Заскрипела входная дверь. Седа быстро убрала документы и фотографии, отправила сундук под диван и вышла проверить, кто там. Нина, раскрасневшаяся от холода, держала в руках коробку, обклеенную скотчем. Она пришла с почты. Седа вопросительно глядела на нее. «От твоего брата, – пояснила Нина. – Тяжеленная». Седа молча взяла посылку и ушла с ней в гостиную. Амбо, позабывший все, что мать ему сейчас наговорила, закрутился вокруг коробки, уверенный, что дядя снова прислал ему подарок. Седа распаковала посылку: с десяток банок тушенки, банка красной икры, упаковки импортного риса, импортных макарон, японский «Тетрис» и теплые вещи: перчатки, шерстяные носки, шарф. Нина, обняв руками плечи, вошла в комнату и незаметно, боясь кого-нибудь потревожить своим присутствием, опустилась на стул рядом с кроватью Гриши. Он просился на руки. Но Нина не осмелилась взять его. Она замечала на себе недовольный взгляд Седы, но не понимала, в чем провинилась.
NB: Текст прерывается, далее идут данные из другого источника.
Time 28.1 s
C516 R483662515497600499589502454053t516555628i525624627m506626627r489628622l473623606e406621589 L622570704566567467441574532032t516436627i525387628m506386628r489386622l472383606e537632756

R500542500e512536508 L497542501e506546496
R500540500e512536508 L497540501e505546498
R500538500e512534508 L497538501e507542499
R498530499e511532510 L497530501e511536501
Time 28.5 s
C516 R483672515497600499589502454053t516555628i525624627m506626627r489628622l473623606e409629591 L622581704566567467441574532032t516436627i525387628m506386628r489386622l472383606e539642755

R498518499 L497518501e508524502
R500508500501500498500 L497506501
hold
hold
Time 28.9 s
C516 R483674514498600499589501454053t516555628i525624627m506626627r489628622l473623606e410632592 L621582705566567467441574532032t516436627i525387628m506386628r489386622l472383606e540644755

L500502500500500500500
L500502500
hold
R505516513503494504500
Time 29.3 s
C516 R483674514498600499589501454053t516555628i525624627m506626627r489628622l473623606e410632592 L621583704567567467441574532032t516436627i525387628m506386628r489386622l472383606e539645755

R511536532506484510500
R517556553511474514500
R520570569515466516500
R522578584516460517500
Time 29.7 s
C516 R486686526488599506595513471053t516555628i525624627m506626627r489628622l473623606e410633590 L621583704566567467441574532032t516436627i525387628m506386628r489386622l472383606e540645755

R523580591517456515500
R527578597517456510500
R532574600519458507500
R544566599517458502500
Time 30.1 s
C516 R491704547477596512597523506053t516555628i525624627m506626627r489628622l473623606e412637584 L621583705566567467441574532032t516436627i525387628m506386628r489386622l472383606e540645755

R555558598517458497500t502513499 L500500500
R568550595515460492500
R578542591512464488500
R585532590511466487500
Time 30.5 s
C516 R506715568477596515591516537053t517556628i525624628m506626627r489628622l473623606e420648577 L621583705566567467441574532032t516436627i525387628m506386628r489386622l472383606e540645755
Следом за сестрой пришел Сако, продрогший, с промокшими ногами. «Сако?» – донесся голос Седы. «Я», – ответил он. Он опустил на пол банку с молоком, стянул с себя мокрое пальто и ботинки. Нагнулся над санками, отвязал дрова и отнес их в кладовку. Тело ломило. Он вошел в гостиную с парой пахучих дров и увидел на столе посылку с вещами. «От кого?» – спросил он, складывая дрова у печи. «От Мисака», – ответила Седа. Сако опустился на корточки перед печкой, открыл дверцу, собрал пепел, вынес на балкон и вернулся, захватив газетных листов. Седа все еще перебирала вещи. Сако сел за стол, перевел дух и расспросил, что прислал Мисак. Спросил сына, что за игра у него в руках. Потом взглянул на Нину, которая сидела, замерев, у кровати Гриши. Нина слабо пожала плечами. Сако перевел взгляд с сестры на жену. Седа молчала, и он чувствовал, что это намеренное молчание. Он снова взглянул на сестру, и та тоже не ответила ему. Шла непонятная ему молчаливая война.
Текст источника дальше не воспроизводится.